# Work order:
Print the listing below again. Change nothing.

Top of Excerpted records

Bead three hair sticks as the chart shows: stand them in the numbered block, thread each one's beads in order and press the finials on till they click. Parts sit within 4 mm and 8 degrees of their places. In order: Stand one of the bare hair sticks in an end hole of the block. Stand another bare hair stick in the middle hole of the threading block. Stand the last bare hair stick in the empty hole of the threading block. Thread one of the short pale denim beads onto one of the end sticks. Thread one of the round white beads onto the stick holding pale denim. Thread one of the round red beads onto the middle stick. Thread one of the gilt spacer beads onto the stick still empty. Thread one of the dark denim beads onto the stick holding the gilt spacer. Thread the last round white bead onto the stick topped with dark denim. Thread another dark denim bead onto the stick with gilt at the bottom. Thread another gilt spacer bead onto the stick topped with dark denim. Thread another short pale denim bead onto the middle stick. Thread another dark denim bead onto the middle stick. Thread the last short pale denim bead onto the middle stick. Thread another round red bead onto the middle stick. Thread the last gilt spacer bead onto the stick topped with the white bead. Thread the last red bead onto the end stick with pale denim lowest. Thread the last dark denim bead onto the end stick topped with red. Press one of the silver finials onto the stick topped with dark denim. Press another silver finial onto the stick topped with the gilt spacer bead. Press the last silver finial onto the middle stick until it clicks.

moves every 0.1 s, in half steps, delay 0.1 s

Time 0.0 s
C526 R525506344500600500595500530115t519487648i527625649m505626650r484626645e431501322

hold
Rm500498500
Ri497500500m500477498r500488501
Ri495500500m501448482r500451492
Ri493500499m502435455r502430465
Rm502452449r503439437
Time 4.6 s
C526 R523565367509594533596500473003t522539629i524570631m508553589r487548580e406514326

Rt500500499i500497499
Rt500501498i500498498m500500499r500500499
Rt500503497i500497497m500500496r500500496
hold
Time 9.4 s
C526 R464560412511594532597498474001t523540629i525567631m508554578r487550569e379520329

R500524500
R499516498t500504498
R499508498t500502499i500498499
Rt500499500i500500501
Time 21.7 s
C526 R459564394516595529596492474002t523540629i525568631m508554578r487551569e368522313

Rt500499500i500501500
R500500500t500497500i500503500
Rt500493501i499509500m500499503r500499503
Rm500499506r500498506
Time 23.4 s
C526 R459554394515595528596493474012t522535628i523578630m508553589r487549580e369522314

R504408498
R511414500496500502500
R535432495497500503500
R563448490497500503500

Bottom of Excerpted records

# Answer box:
Bead three hair sticks as the chart shows: stand them in the numbered block, thread each one's beads in order and press the finials on till they click. Parts sit within 4 mm and 8 degrees of their places. In order: Stand one of the bare hair sticks in an end hole of the block. Stand another bare hair stick in the middle hole of the threading block. Stand the last bare hair stick in the empty hole of the threading block. Thread one of the short pale denim beads onto one of the end sticks. Thread one of the round white beads onto the stick holding pale denim. Thread one of the round red beads onto the middle stick. Thread one of the gilt spacer beads onto the stick still empty. Thread one of the dark denim beads onto the stick holding the gilt spacer. Thread the last round white bead onto the stick topped with dark denim. Thread another dark denim bead onto the stick with gilt at the bottom. Thread another gilt spacer bead onto the stick topped with dark denim. Thread another short pale denim bead onto the middle stick. Thread another dark denim bead onto the middle stick. Thread the last short pale denim bead onto the middle stick. Thread another round red bead onto the middle stick. Thread the last gilt spacer bead onto the stick topped with the white bead. Thread the last red bead onto the end stick with pale denim lowest. Thread the last dark denim bead onto the end stick topped with red. Press one of the silver finials onto the stick topped with dark denim. Press another silver finial onto the stick topped with the gilt spacer bead. Press the last silver finial onto the middle stick until it clicks.

moves every 0.1 s, in half steps, delay 0.1 s

Time 0.0 s
C526 R525506344500600500595500530115t519487648i527625649m505626650r484626645e431501322

hold
Rm500498500
Ri497500500m500477498r500488501
Ri495500500m501448482r500451492
Ri493500499m502435455r502430465
Rm502452449r503439437
Time 4.6 s
C526 R523565367509594533596500473003t522539629i524570631m508553589r487548580e406514326

Rt500500499i500497499
Rt500501498i500498498m500500499r500500499
Rt500503497i500497497m500500496r500500496
hold
Time 9.4 s
C526 R464560412511594532597498474001t523540629i525567631m508554578r487550569e379520329

R500524500
R499516498t500504498
R499508498t500502499i500498499
Rt500499500i500500501
Time 21.7 s
C526 R459564394516595529596492474002t523540629i525568631m508554578r487551569e368522313

Rt500499500i500501500
R500500500t500497500i500503500
Rt500493501i499509500m500499503r500499503
Rm500499506r500498506
Time 23.4 s
C526 R459554394515595528596493474012t522535628i523578630m508553589r487549580e369522314

R504408498
R511414500496500502500
R535432495497500503500
R563448490497500503500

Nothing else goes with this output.